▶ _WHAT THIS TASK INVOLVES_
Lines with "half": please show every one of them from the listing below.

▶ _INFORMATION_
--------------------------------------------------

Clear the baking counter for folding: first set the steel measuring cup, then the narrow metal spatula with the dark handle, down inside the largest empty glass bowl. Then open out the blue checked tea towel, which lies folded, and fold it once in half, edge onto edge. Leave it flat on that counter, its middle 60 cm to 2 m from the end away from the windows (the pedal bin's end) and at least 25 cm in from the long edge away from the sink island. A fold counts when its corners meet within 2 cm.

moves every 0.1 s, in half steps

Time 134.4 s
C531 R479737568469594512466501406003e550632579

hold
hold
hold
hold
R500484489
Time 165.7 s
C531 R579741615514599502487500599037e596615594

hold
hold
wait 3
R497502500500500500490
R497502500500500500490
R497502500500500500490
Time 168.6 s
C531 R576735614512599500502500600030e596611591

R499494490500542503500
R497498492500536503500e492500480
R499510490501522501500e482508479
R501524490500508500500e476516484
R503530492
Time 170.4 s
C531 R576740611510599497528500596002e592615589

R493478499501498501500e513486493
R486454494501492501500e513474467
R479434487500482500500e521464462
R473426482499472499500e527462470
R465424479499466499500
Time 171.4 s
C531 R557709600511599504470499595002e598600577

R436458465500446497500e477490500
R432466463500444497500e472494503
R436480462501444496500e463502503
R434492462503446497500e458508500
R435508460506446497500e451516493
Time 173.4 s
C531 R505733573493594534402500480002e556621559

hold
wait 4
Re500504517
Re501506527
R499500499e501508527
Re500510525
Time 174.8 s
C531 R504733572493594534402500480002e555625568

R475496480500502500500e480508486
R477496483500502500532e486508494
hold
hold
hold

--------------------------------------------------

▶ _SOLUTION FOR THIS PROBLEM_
Clear the baking counter for folding: first set the steel measuring cup, then the narrow metal spatula with the dark handle, down inside the largest empty glass bowl. Then open out the blue checked tea towel, which lies folded, and fold it once in half, edge onto edge. Leave it flat on that counter, its middle 60 cm to 2 m from the end away from the windows (the pedal bin's end) and at least 25 cm in from the long edge away from the sink island. A fold counts when its corners meet within 2 cm.
moves every 0.1 s, in half steps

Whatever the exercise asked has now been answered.